The judgment with interest now amounts to about $30,000. The claimants’ attorney asks for a fee herein of $10,000. That is substantially one third of the total recovery. Such a sum we believe to be too high. This is not an action to recover for personal injuries, in which counsel was retained on a contingent basis. The claimants were the owners in fee of real property appropriated by the State. The award of this court stands in place of and represents the value of the property taken from them and the value of injuries sustained by the remaining freehold. While there may be precedent for a contingent fee in a personal injury action for an amount equal to one third of the recovery we are of the opinion that such a percentage upon the award in a case of this nature wuuld be an excessive fee.

As stated, all of the claimants, except two who had waived in writing, appeared before the court upon the return day of the order to show cause. The court absented himself and afforded the claimants an opportunity for free discussion with their attorney. No compromise was reached. Subsequently the court received from those who had been present at chambers a signed but undated and unverified document suggesting that the attorney’s fee be fixed at $5,000. We believe that such a sum would be inadequate compensation.

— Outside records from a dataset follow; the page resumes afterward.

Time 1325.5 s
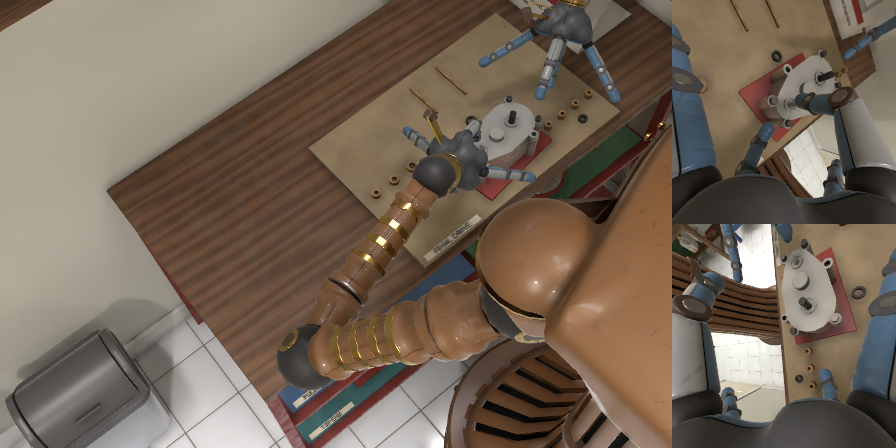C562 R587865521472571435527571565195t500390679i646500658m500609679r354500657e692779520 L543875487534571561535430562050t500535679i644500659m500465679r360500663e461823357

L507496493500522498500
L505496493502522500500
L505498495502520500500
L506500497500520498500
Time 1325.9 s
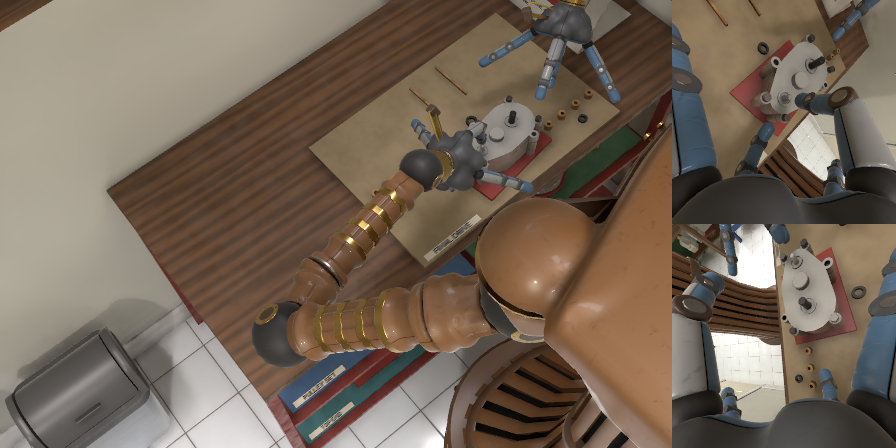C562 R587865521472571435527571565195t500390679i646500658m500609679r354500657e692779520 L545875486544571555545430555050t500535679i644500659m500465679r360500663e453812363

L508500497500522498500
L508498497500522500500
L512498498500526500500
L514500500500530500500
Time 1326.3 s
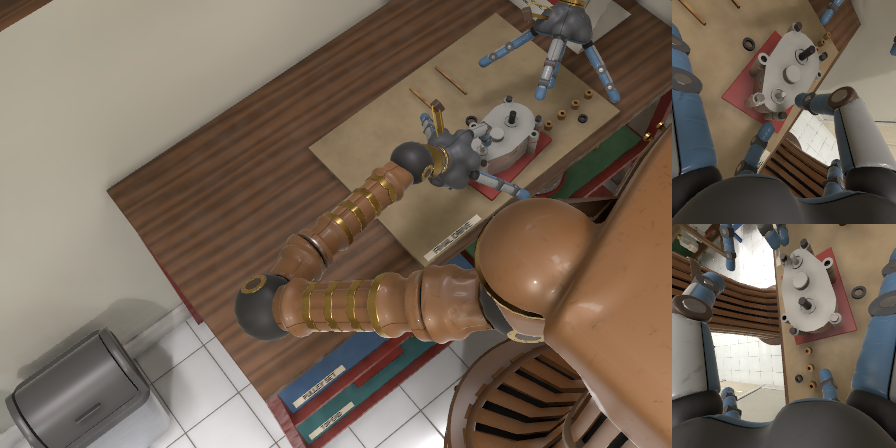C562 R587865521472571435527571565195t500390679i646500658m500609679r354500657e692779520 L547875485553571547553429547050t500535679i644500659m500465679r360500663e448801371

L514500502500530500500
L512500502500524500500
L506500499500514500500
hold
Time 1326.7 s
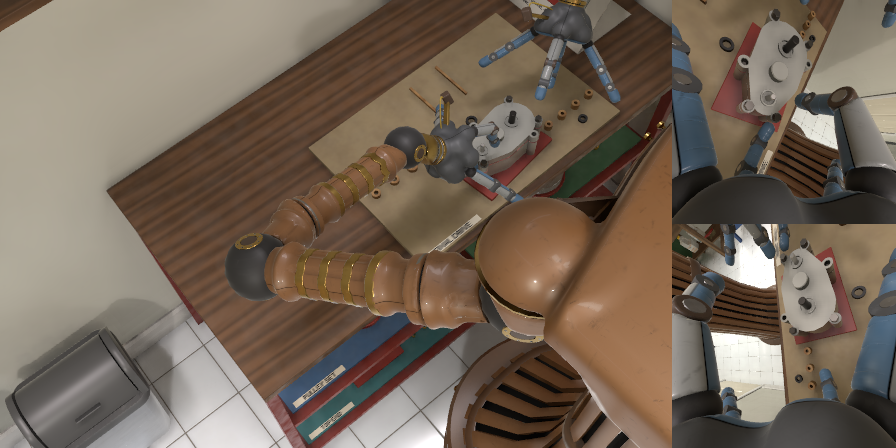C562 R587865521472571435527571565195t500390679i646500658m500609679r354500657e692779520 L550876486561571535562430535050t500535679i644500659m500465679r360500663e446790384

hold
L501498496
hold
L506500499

To resolve a dispute between attorney and clients is not one of the more pleasurable judicial duties. Especially where there are several branches of a family involved it is doubtful if everyone can be satisfied. However, it is a duty which cannot be shirked and we accept the responsibility accordingly. We believe *723that an allowance herein of the amount of $8,000, together with the costs and disbursements taxed by the Appellate Division to be fair and reasonable. Upon this must be credited the sum of $200 which, according to the attorney’s petition, he received under date of November 29,1950. An order may be drawn and entered accordingly, fixing and determining the lien at the net amount and directing the Comptroller of the State of New York to pay such sum to the petitioner out of the moneys due to claimants pursuant to the judgment outstanding and upon such payment satisfying the said judgment to the extent of the amount so paid.